Story #1 – Fine dining with a 3 year old
We went to Tomi-Kro one Friday night, and it was crowded so we sat at the bar. We drank wine, and Max (3 years old) had apple juice. Then Max had a bit of a tantrum – he kept asking for more ice. The bartender and all the staff were cool, but we got a mixed reaction from other people – a lot of really dirty looks in that passive-aggressive Toronto way, like they thought we were bad parents.
Tomi-Kro is our favourite restaurant – it has excellent food and is very expensive which is why we only rarely eat there. When we go there it’s a special occasion so we get a sitter and have a lovely meal. I wouldn’t even consider bringing my kids for dinner because the idea of chasing my son around a restaurant while my expensive meal is getting cold just doesn’t make sense to me. The other reason I wouldn’t bring my kids is consideration for the other patrons. In a nice restaurant, a certain level of behavior is expected and if you can’t meet that level then you shouldn’t be there. It doesn’t matter whether you are a three year old in the middle of a tantrum or an obnoxious 35 year old who has had too much too drink – either way you don’t belong there.

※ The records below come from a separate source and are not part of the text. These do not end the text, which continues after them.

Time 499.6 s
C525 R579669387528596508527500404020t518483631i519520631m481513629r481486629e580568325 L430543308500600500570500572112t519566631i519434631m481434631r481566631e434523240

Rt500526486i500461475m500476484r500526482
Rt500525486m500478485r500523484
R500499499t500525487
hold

To be honest, it wouldn’t bother me if there was children in a nice restaurant, but if they started acting like kids (imagine that), then it would definitely put a damper on my dinner. I do enough diaper changes at home so that when I go out, I don’t want to have to interrupt my filet mignon to tell another parent changing a messy diaper that they missed a spot.
Story #2 – Riding streetcar with huge stroller
When I was hugely pregnant, few people would give me their seat on the Queen streetcar – like they were practicing selective blindness. These days I have a big, honkin’ all-weather stroller that only just fits onto the streetcar; the driver or another passenger has to help me on and off. So when people have to squeeze by or when Gabriel start screaming, I view it as payback.
I couldn’t believe this story. First of all – just because nobody gave up their seat to you when you were pregnant doesn’t give you the right to block the entire isle in the streetcar. Second of all – I don’t bring our larger stroller on the streetcar mainly because it’s just a lot easier to have a smaller stroller in a crowded public place. I like to call this concept “COMMON SENSE“. I have a big double stroller that I use for jogging, but I am extremely aware that it takes up the entire sidewalk so I go around anyone who is coming the other way. If I’m going anywhere in any kind of vehicle at all (car, bus etc) then I take the umbrella stroller which is very small.
What do you think – are these people the morons I think they are? Does this qualify as a “Mother’s Day post?”